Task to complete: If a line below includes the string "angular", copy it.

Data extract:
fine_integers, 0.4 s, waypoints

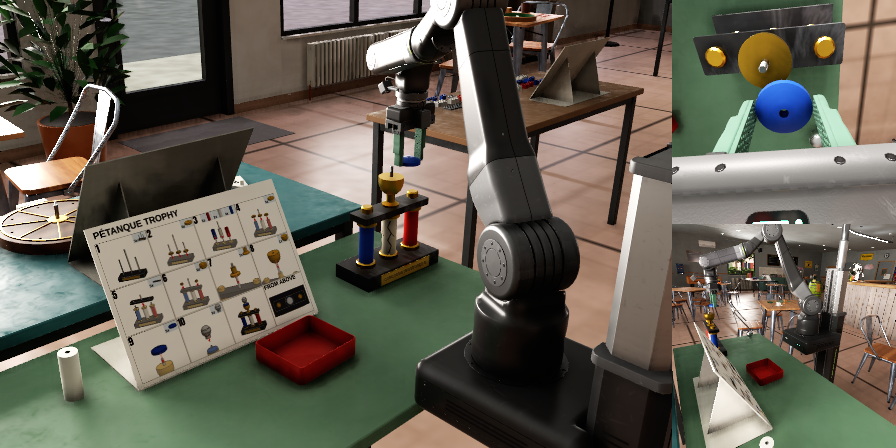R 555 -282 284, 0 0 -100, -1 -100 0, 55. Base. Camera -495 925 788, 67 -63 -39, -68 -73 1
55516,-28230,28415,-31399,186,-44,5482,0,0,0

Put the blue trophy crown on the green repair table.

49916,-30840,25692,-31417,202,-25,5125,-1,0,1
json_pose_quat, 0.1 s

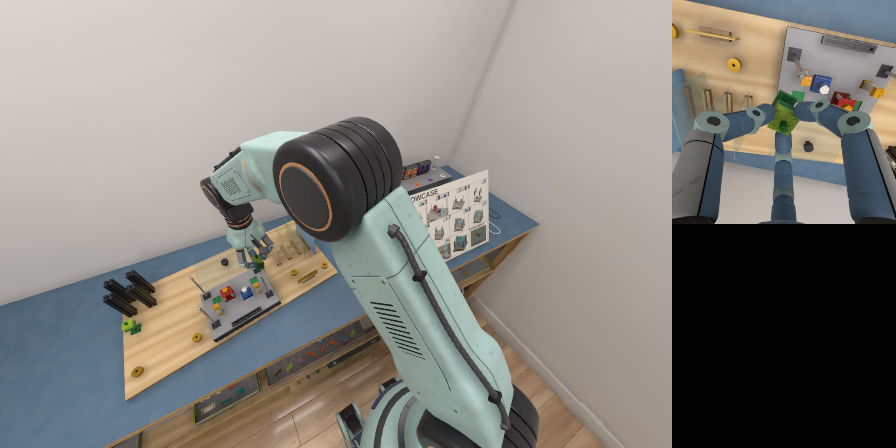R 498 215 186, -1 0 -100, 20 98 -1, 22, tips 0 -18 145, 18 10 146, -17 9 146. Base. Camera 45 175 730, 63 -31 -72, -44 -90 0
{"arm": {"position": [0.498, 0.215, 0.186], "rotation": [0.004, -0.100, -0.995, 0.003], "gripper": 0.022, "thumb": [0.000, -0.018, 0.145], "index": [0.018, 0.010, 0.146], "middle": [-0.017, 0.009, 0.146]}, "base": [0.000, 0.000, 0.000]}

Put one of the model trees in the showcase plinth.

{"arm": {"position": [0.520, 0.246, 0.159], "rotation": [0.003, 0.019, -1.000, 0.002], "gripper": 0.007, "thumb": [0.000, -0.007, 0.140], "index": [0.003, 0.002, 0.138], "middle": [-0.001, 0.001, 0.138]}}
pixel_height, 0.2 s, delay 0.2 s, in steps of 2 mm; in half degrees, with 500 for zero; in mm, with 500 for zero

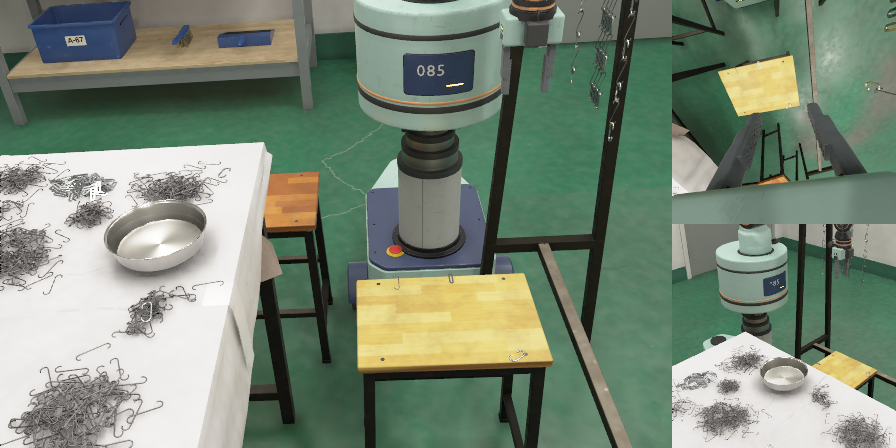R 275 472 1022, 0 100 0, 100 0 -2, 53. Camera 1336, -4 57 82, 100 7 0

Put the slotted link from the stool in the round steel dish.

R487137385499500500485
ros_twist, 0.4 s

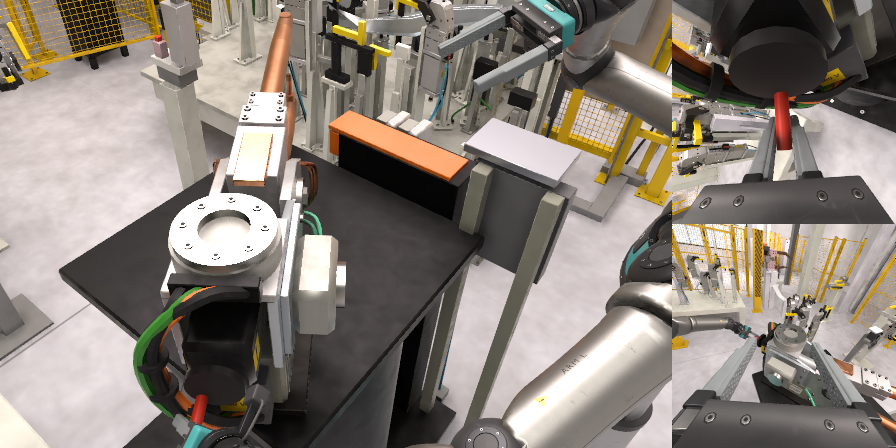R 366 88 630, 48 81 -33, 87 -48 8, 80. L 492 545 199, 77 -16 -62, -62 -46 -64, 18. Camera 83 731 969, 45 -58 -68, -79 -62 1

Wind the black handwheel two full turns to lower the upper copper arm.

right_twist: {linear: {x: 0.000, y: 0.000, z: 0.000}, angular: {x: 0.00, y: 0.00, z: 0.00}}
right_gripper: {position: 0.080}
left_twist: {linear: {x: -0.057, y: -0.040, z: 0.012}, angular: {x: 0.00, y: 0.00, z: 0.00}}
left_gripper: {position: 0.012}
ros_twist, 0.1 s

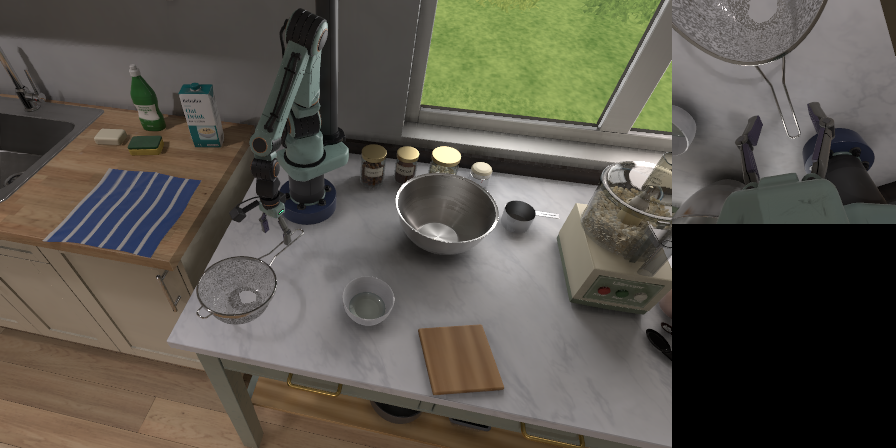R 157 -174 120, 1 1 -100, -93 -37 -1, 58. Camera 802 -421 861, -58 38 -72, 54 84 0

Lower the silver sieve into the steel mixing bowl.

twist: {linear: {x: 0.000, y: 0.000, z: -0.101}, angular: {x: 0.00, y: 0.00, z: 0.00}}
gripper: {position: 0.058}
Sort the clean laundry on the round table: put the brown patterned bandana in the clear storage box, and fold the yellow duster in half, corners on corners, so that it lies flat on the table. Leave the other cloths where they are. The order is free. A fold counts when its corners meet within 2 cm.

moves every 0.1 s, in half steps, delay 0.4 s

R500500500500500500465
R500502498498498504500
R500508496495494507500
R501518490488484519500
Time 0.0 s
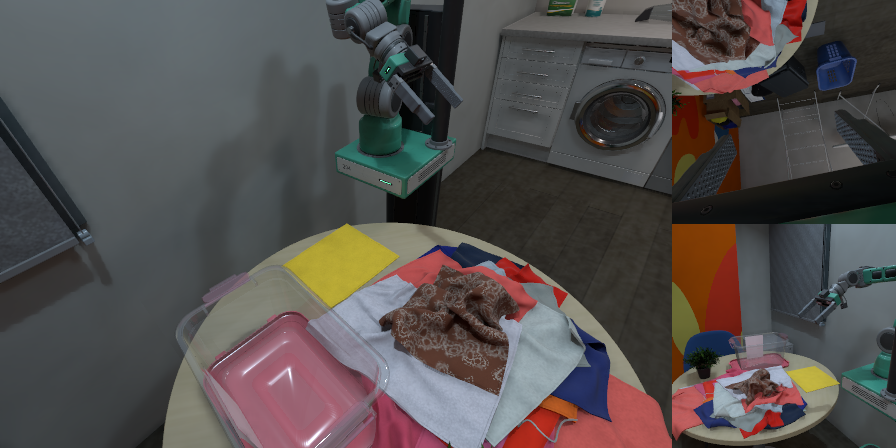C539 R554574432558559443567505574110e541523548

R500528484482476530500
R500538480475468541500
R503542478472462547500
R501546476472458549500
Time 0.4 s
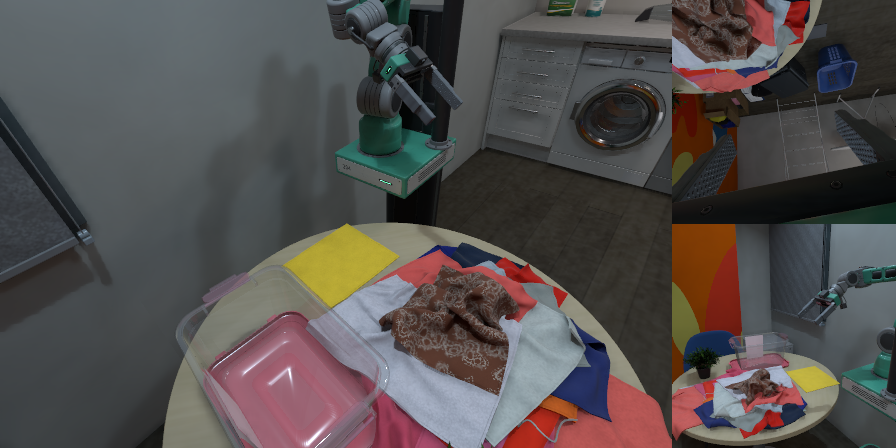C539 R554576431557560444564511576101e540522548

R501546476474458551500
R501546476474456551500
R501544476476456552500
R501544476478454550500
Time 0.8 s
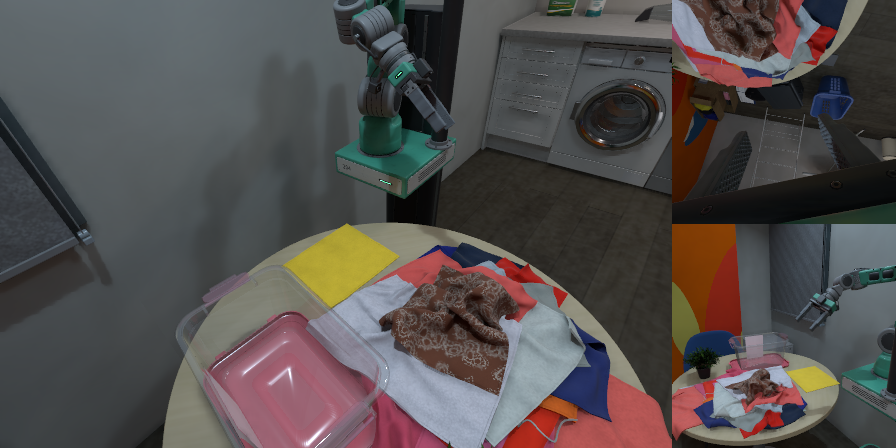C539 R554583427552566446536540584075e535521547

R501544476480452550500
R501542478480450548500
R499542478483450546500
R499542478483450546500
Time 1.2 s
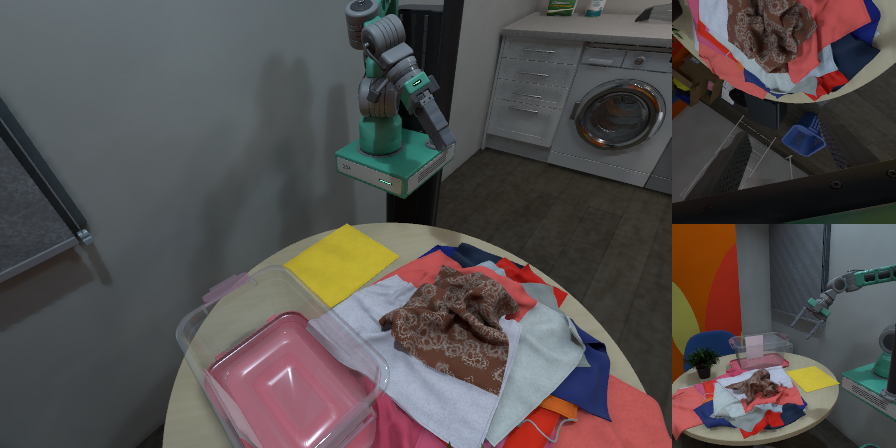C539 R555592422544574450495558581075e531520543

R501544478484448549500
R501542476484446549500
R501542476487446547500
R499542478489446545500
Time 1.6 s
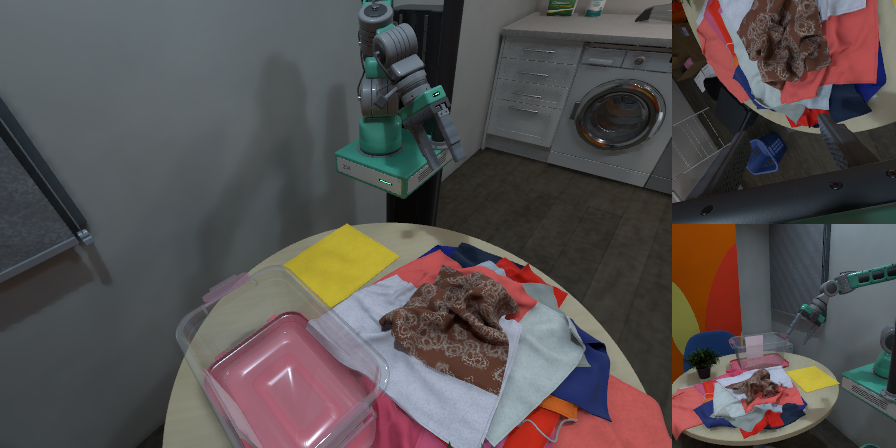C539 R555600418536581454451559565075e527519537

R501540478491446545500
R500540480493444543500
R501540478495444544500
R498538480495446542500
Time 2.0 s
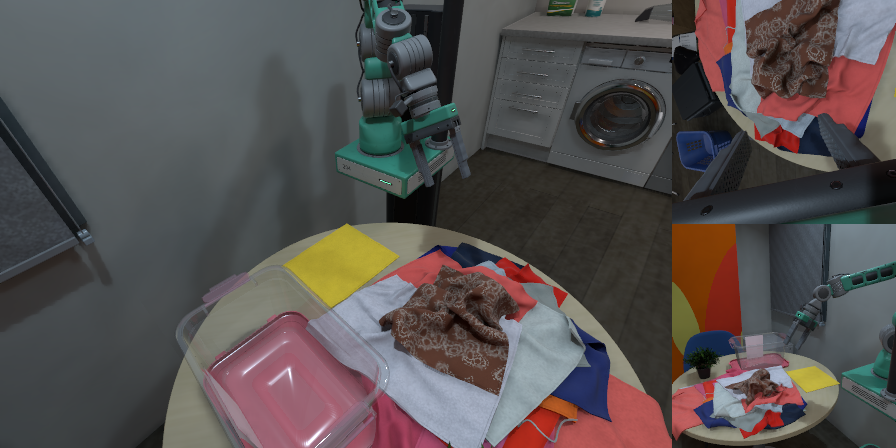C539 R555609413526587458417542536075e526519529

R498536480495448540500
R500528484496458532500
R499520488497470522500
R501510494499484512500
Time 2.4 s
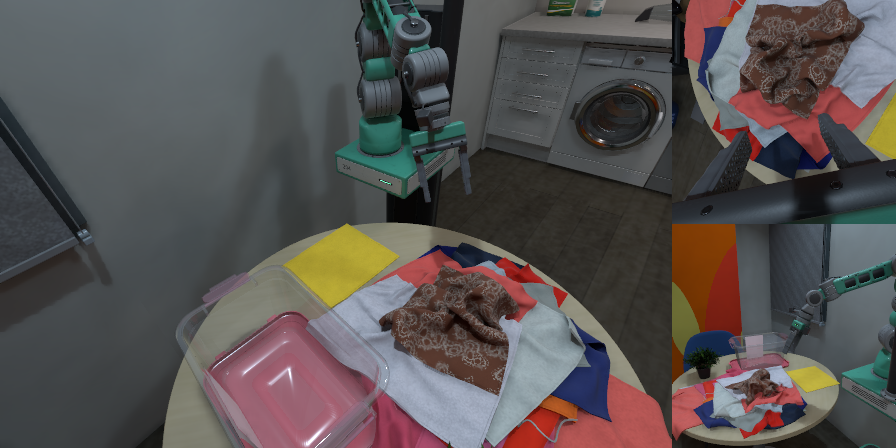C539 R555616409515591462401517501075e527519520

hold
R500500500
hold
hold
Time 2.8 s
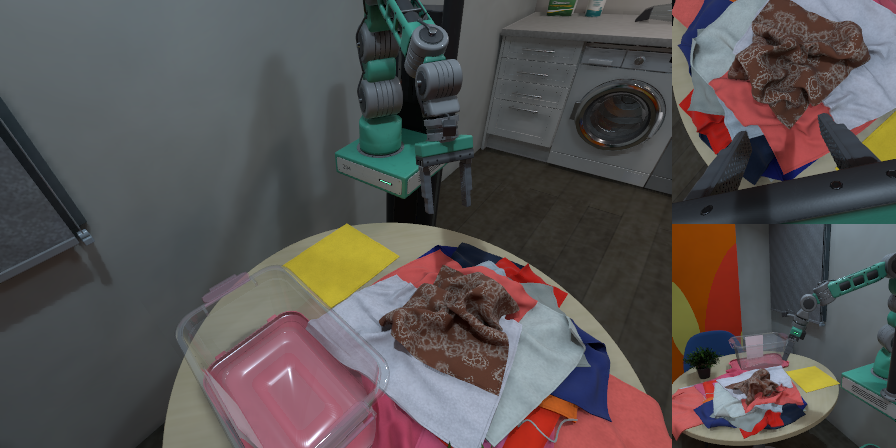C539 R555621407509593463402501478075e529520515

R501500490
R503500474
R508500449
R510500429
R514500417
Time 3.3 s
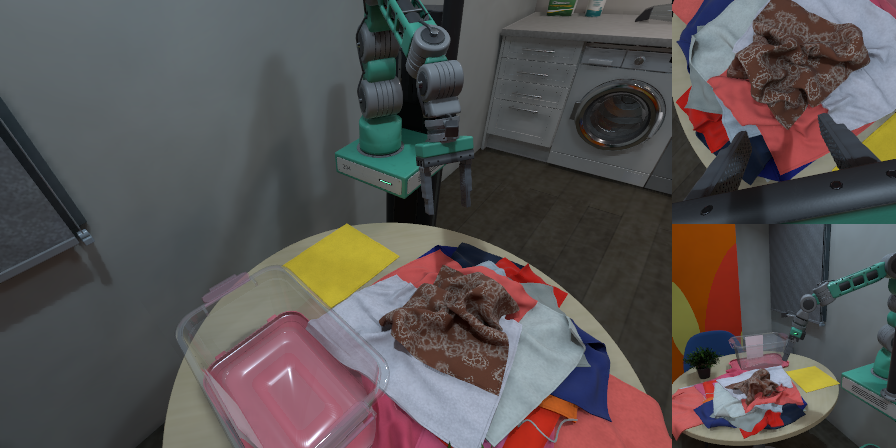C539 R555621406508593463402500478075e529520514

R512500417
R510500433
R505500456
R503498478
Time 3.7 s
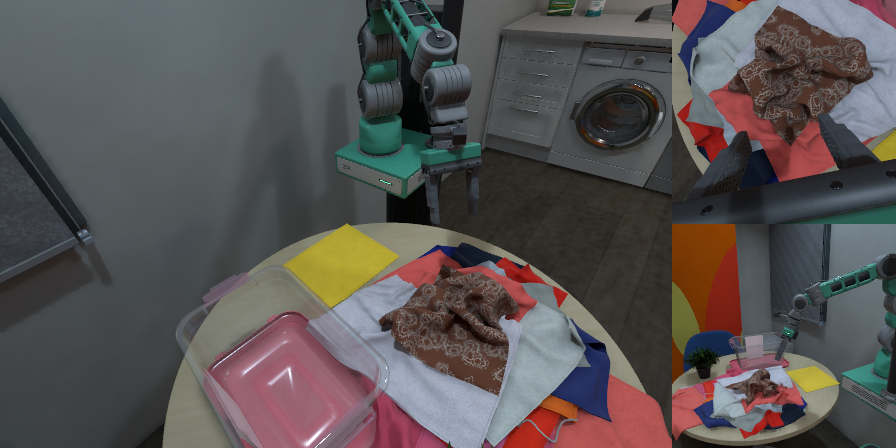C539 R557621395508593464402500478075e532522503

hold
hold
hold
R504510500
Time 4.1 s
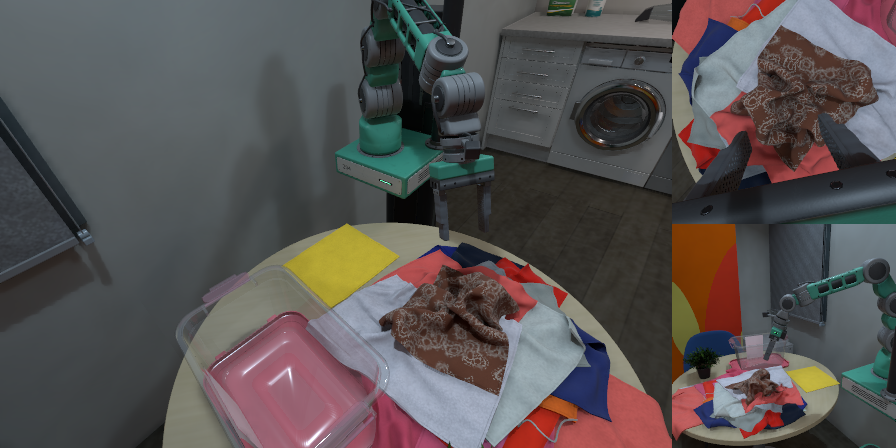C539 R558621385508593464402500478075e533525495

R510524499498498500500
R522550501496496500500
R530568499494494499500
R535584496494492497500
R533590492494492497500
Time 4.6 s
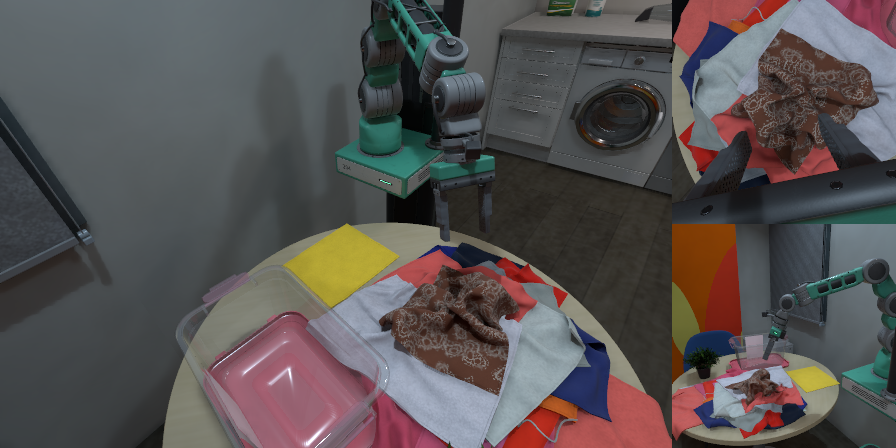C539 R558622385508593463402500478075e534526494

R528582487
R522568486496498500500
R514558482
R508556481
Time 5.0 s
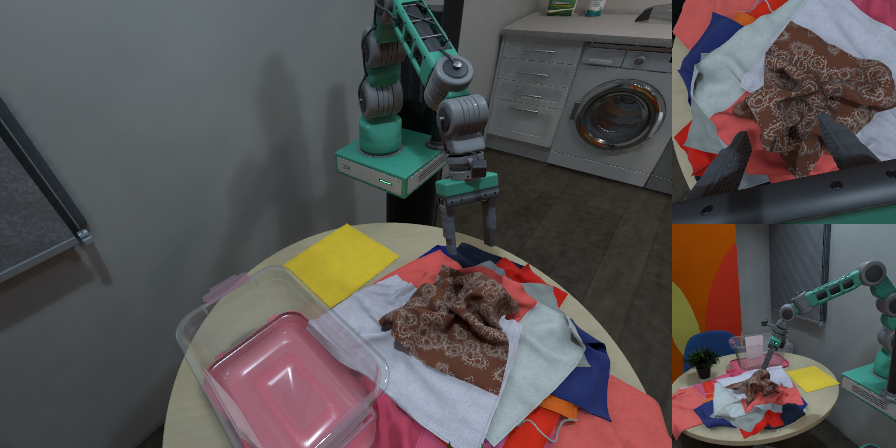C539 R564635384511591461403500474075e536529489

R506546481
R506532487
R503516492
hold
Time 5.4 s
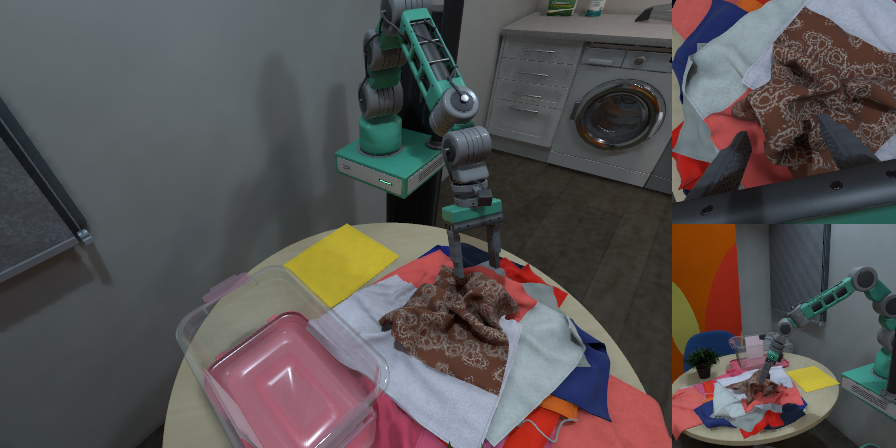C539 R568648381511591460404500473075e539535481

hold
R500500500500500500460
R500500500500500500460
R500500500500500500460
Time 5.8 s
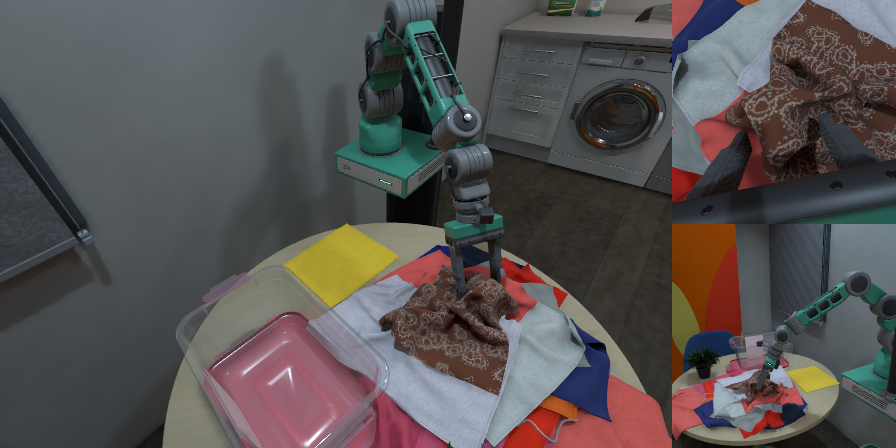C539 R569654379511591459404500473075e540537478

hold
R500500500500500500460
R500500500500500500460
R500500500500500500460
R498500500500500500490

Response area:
right_twist: {linear: {x: 0.000, y: 0.000, z: 0.000}, angular: {x: 0.00, y: 0.00, z: 0.00}}
left_twist: {linear: {x: -0.057, y: -0.040, z: 0.012}, angular: {x: 0.00, y: 0.00, z: 0.00}}
twist: {linear: {x: 0.000, y: 0.000, z: -0.101}, angular: {x: 0.00, y: 0.00, z: 0.00}}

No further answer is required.